However, his intellectual horizons are constrained by the frequent acts of violence that he witnesses and occasionally participates in. With the help of inspirational acquaintances, Allos eventually educates himself through reading and writing. Rather, his frantic, aimless wandering shows an utter lack of roots and purpose in his new country. The destinations of his travels rarely matter. For years, Allos travels up and down the Pacific Coast as he searches for work, hope, and his scattered family members. Filipinos cannot become naturalized American citizens, which hampers their upward mobility and aspirations. Many Americans despise and look down on Filipinos, especially in California.
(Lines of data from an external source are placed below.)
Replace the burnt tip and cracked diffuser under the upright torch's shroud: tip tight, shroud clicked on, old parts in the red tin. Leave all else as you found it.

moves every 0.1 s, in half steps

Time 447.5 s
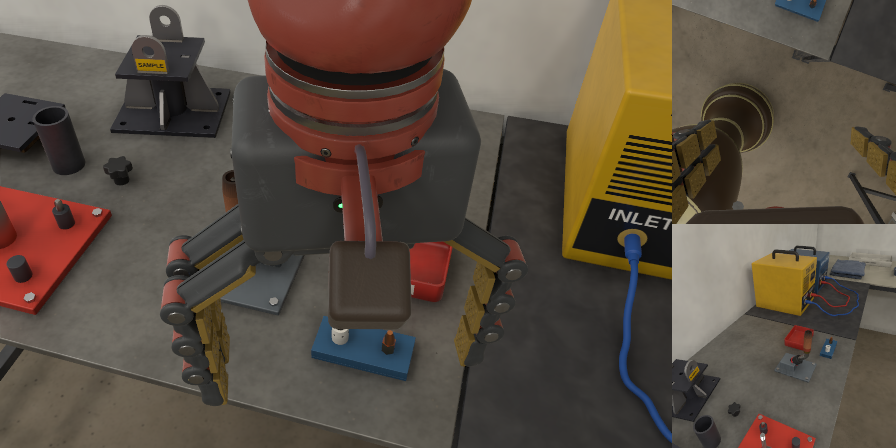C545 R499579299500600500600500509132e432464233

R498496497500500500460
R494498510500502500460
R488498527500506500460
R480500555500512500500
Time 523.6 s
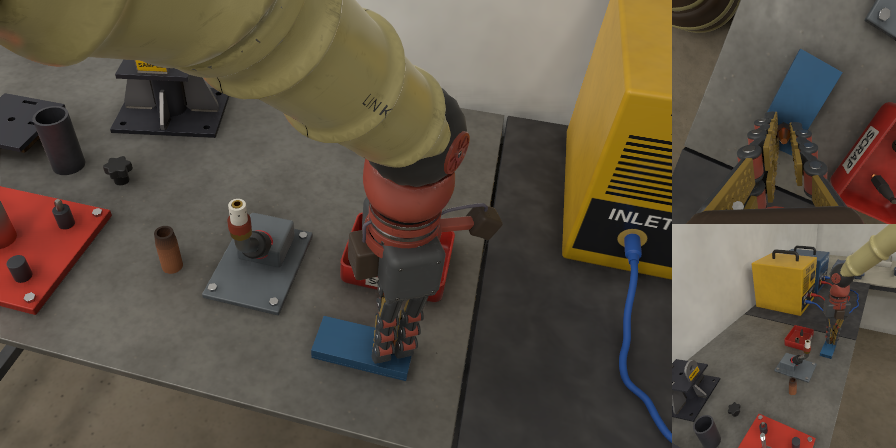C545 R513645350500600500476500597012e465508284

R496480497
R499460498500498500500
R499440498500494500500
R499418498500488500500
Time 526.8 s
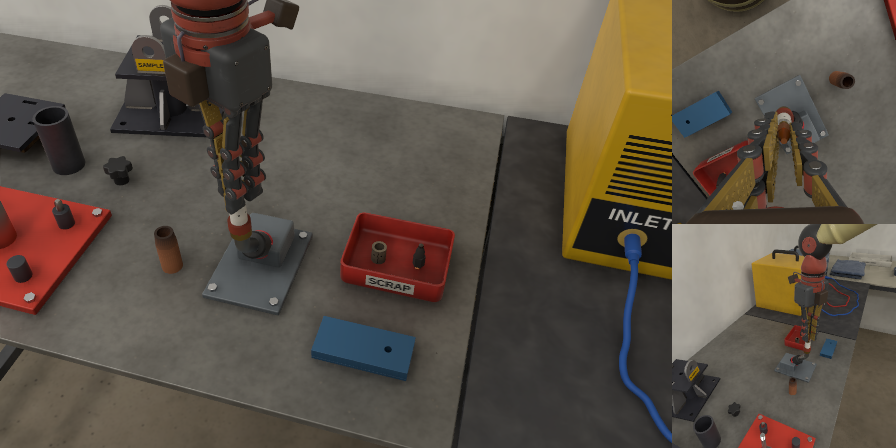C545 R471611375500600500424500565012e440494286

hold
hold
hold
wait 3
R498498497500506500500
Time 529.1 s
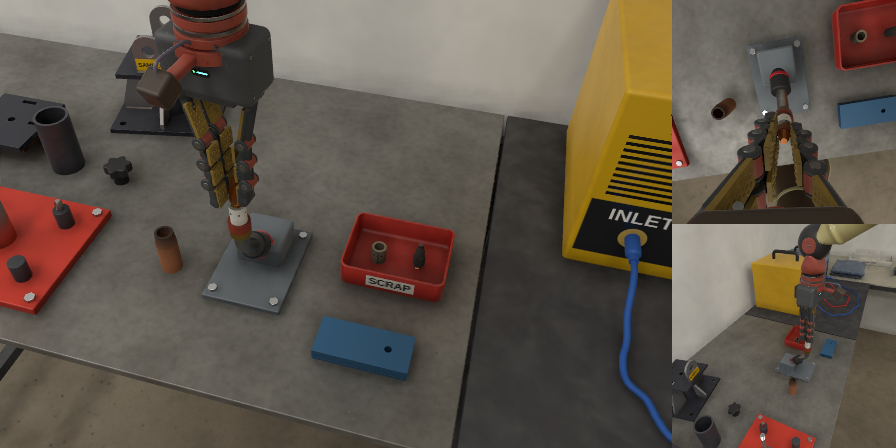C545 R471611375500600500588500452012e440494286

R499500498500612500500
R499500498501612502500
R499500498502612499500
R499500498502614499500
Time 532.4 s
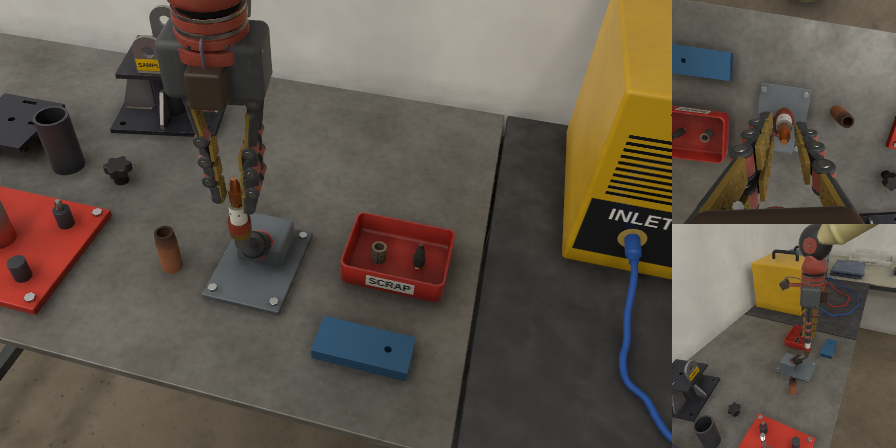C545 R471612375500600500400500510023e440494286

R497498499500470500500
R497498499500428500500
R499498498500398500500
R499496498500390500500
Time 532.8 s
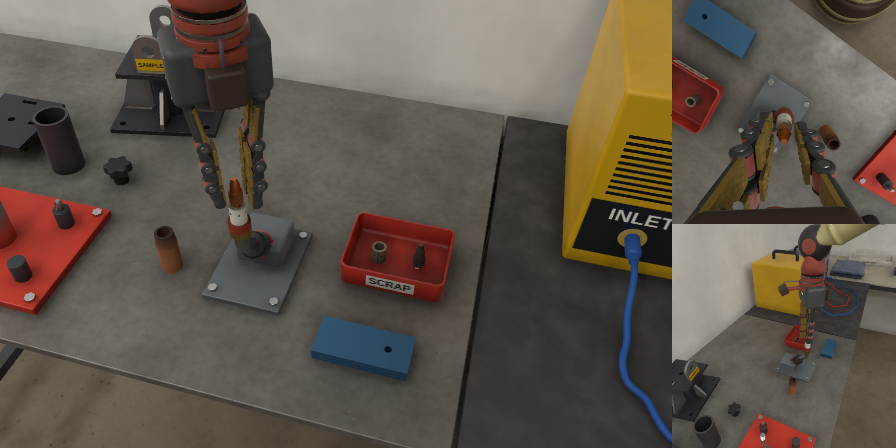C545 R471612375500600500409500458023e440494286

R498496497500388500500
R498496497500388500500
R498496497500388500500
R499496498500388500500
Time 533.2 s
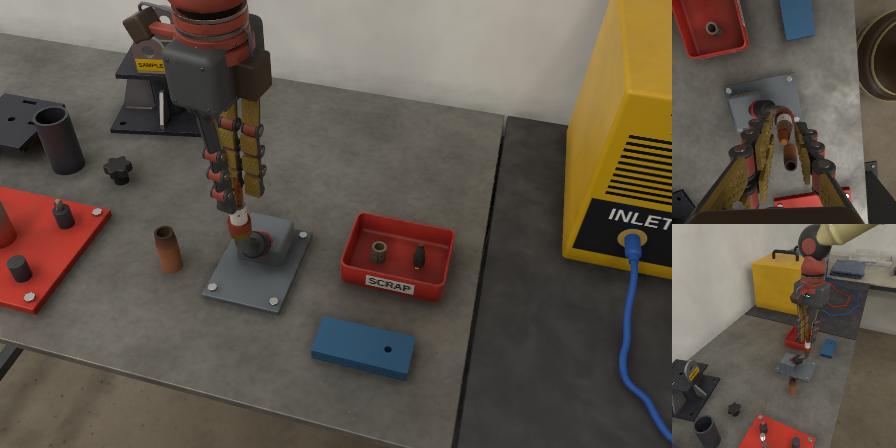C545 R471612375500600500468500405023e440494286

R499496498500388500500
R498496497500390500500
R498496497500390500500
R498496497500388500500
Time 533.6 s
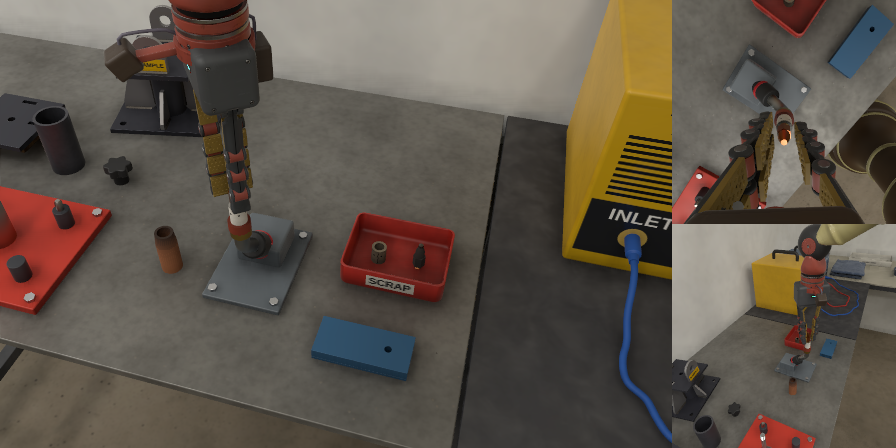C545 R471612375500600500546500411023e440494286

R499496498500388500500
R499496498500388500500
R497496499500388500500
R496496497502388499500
Unfortunately, America is not what Allos imagined it to be.

Eventually, after his father loses all of the family’s land, Allos goes to America to join Amado and Macario. He is consumed with a desire to educate himself but knows that this is unlikely if he remains in the Philippines. Allos has four brothers whom he has never even met during the first part of the book: Amado, Macario, Leon, and Luciano.Īllos’s travels-sometimes he will visit three or more towns in the space of a page-expose him to the middle class, a privileged group of elites who despise the peasants. His mother is a long-suffering, perennially pregnant woman with a generous heart but no real aspirations beyond survival. His father is a sad, hard-working man forced to watch the amount of land he is allowed to farm dwindle. His awareness of his family is limited to impressions.

I had written him that I would pass through his town on my way to Manila, and asked him to stand in front of his house and wait for my bus.Carlos Bulosan-who goes by Allos for most of the book-is an illiterate peasant child in Binalonan, Philippines in the 1910s.
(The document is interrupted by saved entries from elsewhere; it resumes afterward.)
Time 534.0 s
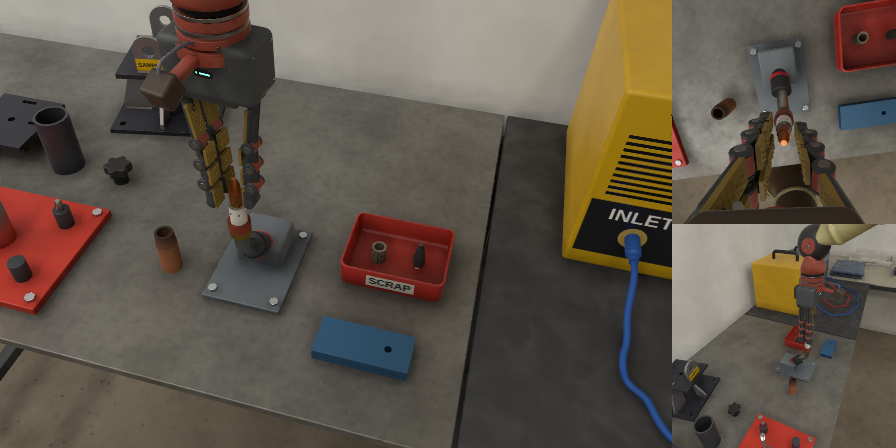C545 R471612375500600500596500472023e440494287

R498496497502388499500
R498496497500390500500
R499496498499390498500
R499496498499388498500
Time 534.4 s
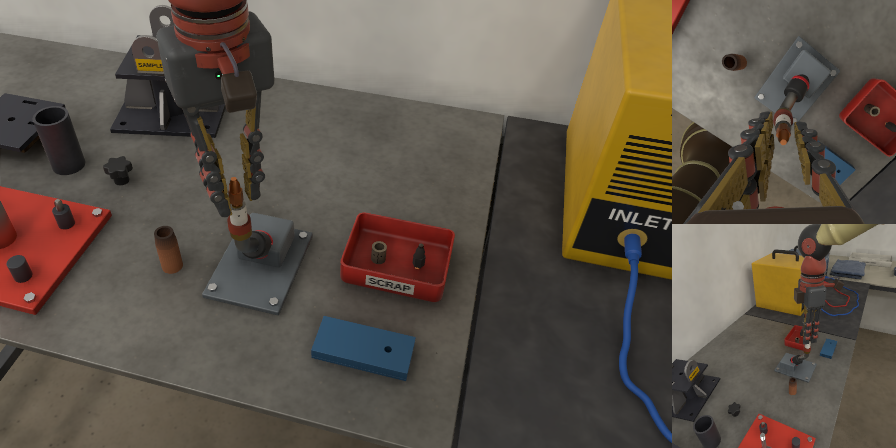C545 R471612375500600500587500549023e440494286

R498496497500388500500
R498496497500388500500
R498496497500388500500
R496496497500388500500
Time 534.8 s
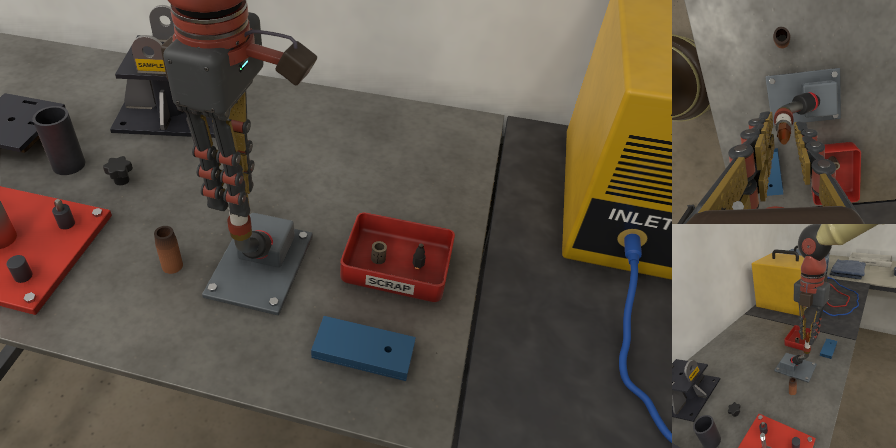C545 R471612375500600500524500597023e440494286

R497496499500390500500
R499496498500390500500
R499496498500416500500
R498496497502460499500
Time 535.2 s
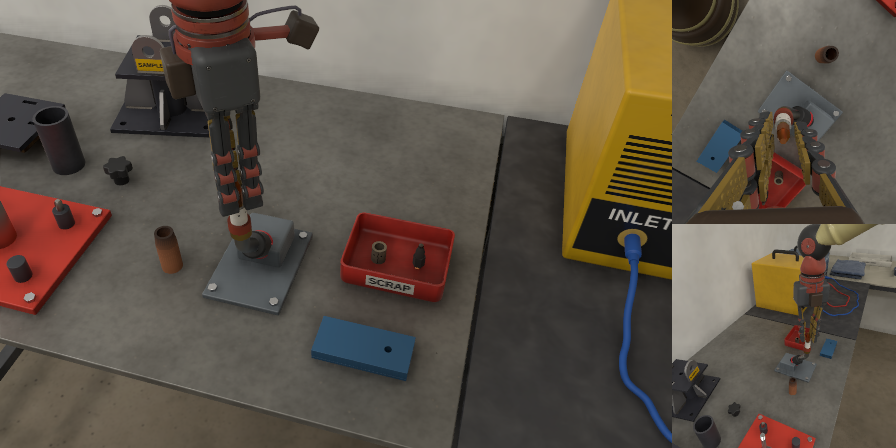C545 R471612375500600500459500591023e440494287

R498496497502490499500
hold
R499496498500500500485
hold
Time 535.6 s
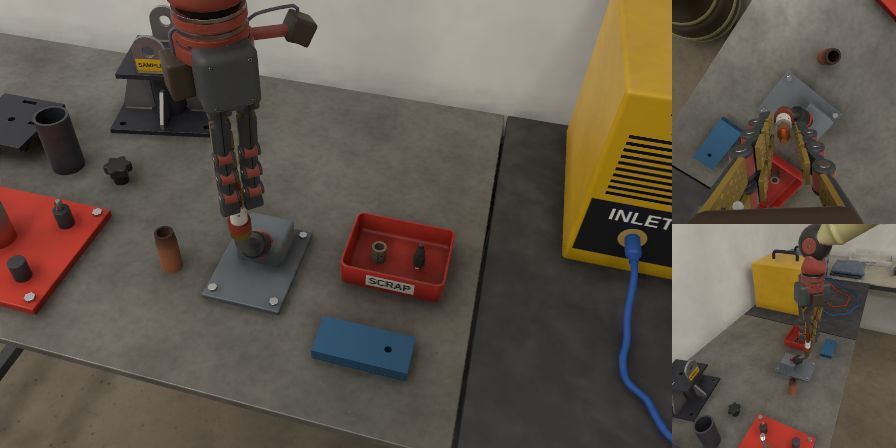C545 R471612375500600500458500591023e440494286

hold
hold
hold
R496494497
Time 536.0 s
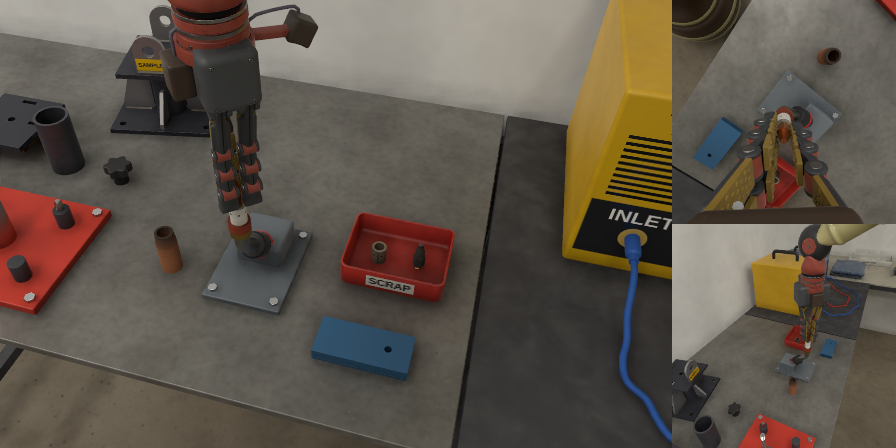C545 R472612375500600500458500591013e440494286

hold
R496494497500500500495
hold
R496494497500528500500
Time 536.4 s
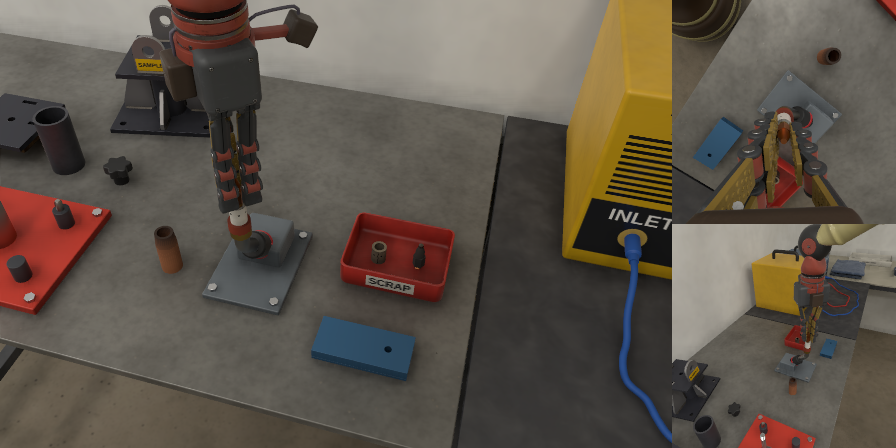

#4 I saw my brother Leon, who had already sold one hectare of our land, leave the barrio with his wife to live in another part of Luzon. She came to our barrio and hired herself to one of the farmers who had more hectares of land than the others. She came from a poor family in the north, in the province of Ilocos Sur, where the peasants were overcrowded in a narrow barren land. #3 My brother Leon met the girl who became his wife. The younger generation had become total strangers to the older generation, and they were rebelling against their heritage. He had returned to our barrio, in the farming town of Binalonan, on the island of Luzon. #2 I met my brother, who had gone to fight a strange war in Europe, when I was five years old. He looked exactly like his picture on the family wall. I ran to meet him, and when I saw him, I was shocked. #1 I was the first to see my brother Leon coming through the tall grass in the dry riverbed. Please note: This is a companion version & not the original book.

Please note: This audiobook has been created using AI Voice.